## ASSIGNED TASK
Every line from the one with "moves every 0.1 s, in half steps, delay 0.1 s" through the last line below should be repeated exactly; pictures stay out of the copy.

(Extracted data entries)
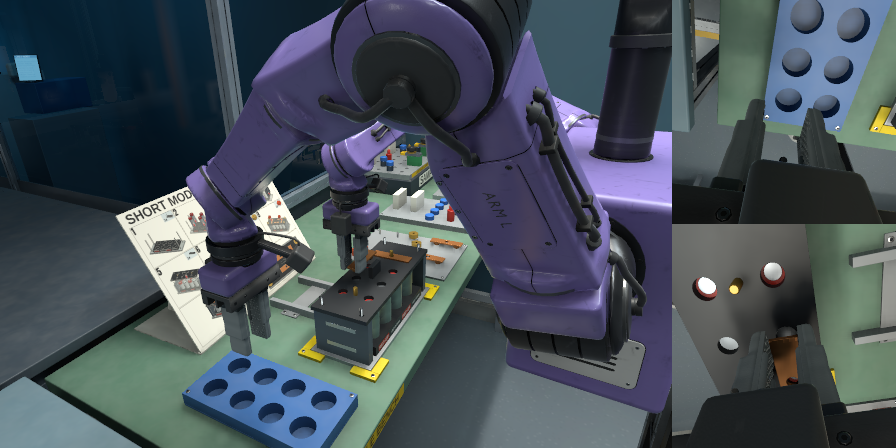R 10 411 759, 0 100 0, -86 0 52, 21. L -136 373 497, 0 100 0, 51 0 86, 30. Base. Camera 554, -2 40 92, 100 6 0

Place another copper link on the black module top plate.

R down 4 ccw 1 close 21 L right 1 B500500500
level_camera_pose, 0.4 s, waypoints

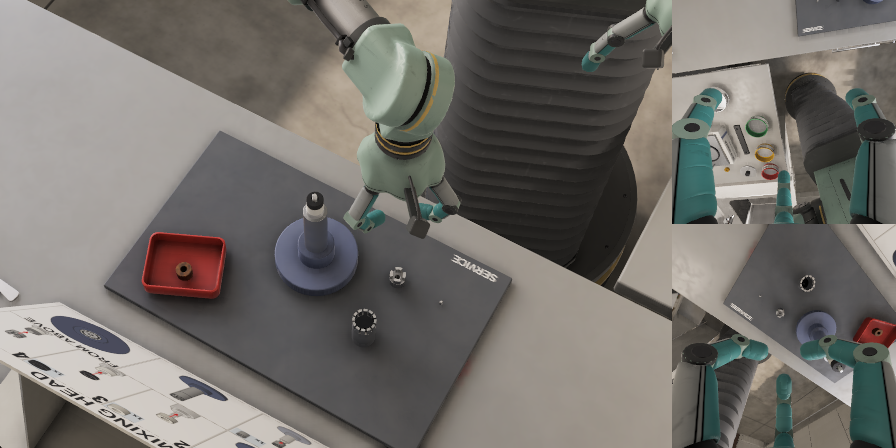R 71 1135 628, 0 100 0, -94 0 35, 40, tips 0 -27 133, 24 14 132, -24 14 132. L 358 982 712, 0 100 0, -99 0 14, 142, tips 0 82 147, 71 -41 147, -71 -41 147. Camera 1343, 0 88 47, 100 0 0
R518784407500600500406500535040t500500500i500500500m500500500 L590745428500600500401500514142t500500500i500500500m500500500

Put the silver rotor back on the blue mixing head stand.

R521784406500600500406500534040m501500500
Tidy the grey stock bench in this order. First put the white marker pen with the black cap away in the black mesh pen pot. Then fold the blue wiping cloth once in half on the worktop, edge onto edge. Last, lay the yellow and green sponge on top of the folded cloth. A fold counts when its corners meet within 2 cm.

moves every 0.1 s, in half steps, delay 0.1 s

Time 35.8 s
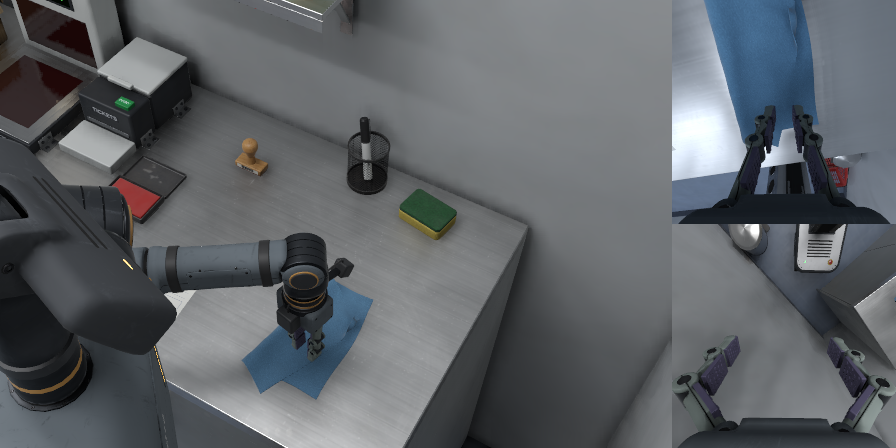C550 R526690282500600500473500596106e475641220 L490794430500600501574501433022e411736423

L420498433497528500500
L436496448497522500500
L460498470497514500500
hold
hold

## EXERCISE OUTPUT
moves every 0.1 s, in half steps, delay 0.1 s

Time 35.8 s
C550 R526690282500600500473500596106e475641220 L490794430500600501574501433022e411736423

L420498433497528500500
L436496448497522500500
L460498470497514500500
hold
hold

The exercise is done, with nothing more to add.